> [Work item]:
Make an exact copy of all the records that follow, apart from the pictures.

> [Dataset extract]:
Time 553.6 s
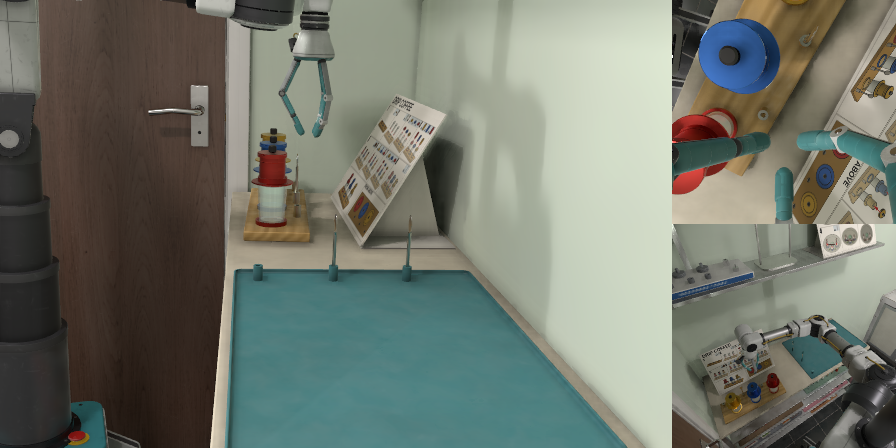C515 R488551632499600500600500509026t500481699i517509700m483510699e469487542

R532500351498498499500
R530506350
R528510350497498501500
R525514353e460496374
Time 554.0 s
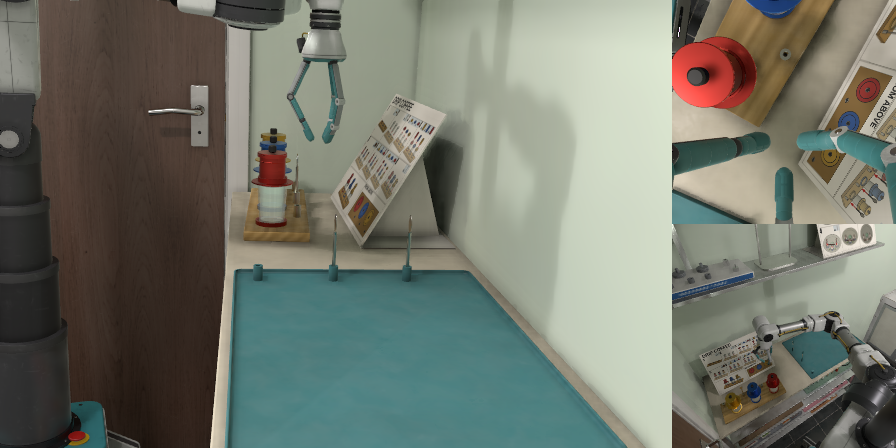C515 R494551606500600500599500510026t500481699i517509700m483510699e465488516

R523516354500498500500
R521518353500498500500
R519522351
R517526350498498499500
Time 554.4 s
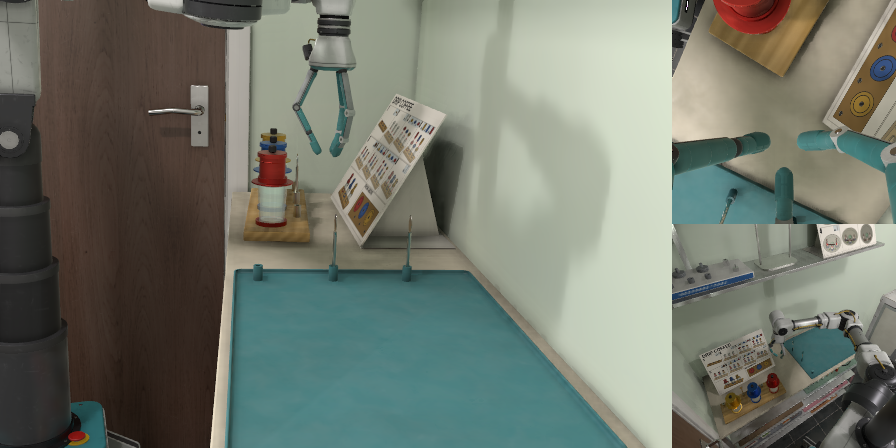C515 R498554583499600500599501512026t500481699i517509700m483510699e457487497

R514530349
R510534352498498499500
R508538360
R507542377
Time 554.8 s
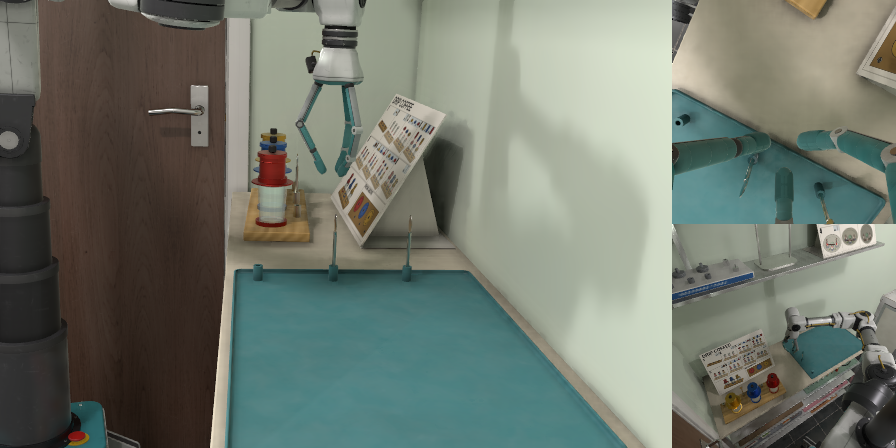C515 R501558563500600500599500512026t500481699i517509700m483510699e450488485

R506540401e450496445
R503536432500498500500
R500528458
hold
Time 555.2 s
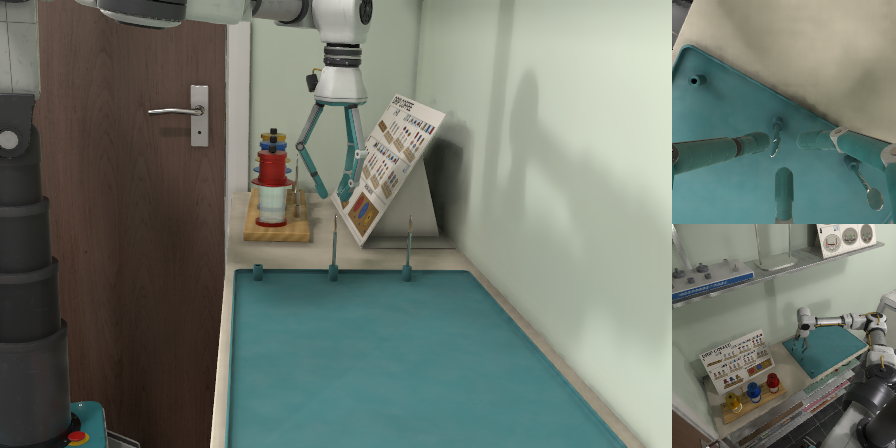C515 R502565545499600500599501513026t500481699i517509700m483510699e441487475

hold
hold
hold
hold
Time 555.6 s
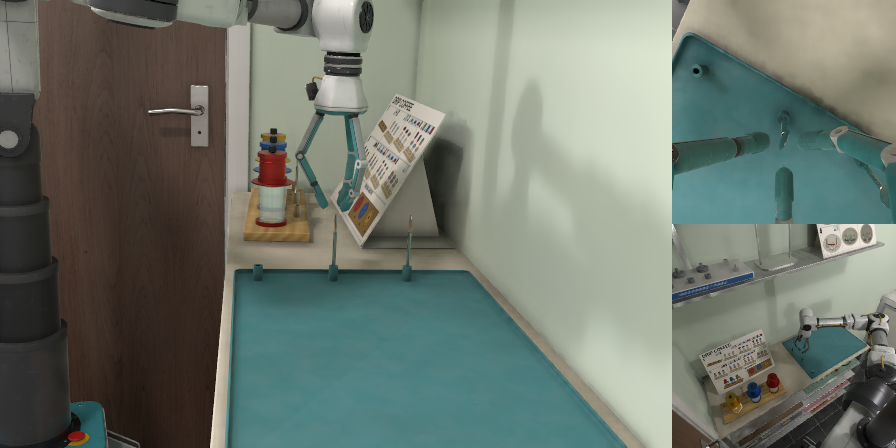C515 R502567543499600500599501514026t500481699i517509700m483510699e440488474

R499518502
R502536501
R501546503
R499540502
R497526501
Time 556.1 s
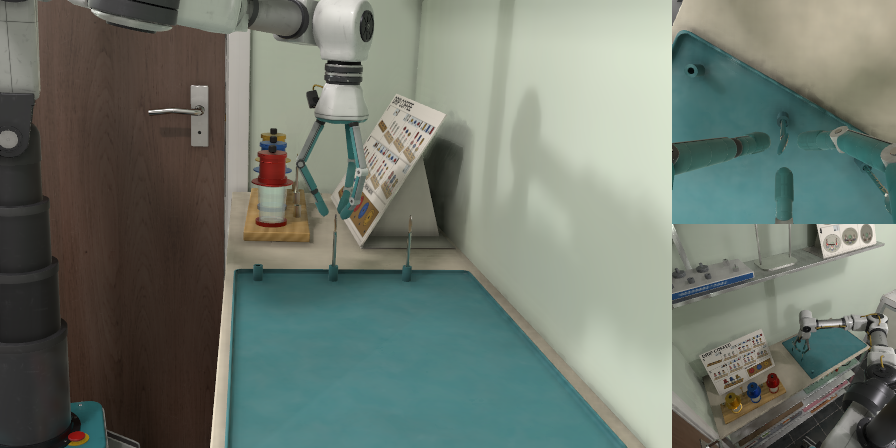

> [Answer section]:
Time 553.6 s
C515 R488551632499600500600500509026t500481699i517509700m483510699e469487542

R532500351498498499500
R530506350
R528510350497498501500
R525514353e460496374
Time 554.0 s
C515 R494551606500600500599500510026t500481699i517509700m483510699e465488516

R523516354500498500500
R521518353500498500500
R519522351
R517526350498498499500
Time 554.4 s
C515 R498554583499600500599501512026t500481699i517509700m483510699e457487497

R514530349
R510534352498498499500
R508538360
R507542377
Time 554.8 s
C515 R501558563500600500599500512026t500481699i517509700m483510699e450488485

R506540401e450496445
R503536432500498500500
R500528458
hold
Time 555.2 s
C515 R502565545499600500599501513026t500481699i517509700m483510699e441487475

hold
hold
hold
hold
Time 555.6 s
C515 R502567543499600500599501514026t500481699i517509700m483510699e440488474

R499518502
R502536501
R501546503
R499540502
R497526501
Time 556.1 s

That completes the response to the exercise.